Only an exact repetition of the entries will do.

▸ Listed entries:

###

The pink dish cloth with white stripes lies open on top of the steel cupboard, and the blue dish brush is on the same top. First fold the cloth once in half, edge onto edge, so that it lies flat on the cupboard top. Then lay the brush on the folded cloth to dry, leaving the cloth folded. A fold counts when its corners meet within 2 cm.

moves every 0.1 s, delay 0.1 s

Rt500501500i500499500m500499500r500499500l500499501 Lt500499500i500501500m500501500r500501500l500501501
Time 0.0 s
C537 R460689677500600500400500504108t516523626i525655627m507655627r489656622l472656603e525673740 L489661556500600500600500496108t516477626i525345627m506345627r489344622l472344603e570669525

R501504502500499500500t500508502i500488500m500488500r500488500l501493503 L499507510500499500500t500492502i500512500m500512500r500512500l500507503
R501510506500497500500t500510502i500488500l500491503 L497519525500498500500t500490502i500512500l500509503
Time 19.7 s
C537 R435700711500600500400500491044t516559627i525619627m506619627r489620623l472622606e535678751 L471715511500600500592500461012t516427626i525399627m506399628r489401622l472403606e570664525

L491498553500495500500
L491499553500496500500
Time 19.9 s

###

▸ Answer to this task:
The pink dish cloth with white stripes lies open on top of the steel cupboard, and the blue dish brush is on the same top. First fold the cloth once in half, edge onto edge, so that it lies flat on the cupboard top. Then lay the brush on the folded cloth to dry, leaving the cloth folded. A fold counts when its corners meet within 2 cm.

moves every 0.1 s, delay 0.1 s

Rt500501500i500499500m500499500r500499500l500499501 Lt500499500i500501500m500501500r500501500l500501501
Time 0.0 s
C537 R460689677500600500400500504108t516523626i525655627m507655627r489656622l472656603e525673740 L489661556500600500600500496108t516477626i525345627m506345627r489344622l472344603e570669525

R501504502500499500500t500508502i500488500m500488500r500488500l501493503 L499507510500499500500t500492502i500512500m500512500r500512500l500507503
R501510506500497500500t500510502i500488500l500491503 L497519525500498500500t500490502i500512500l500509503
Time 19.7 s
C537 R435700711500600500400500491044t516559627i525619627m506619627r489620623l472622606e535678751 L471715511500600500592500461012t516427626i525399627m506399628r489401622l472403606e570664525

L491498553500495500500
L491499553500496500500
Time 19.9 s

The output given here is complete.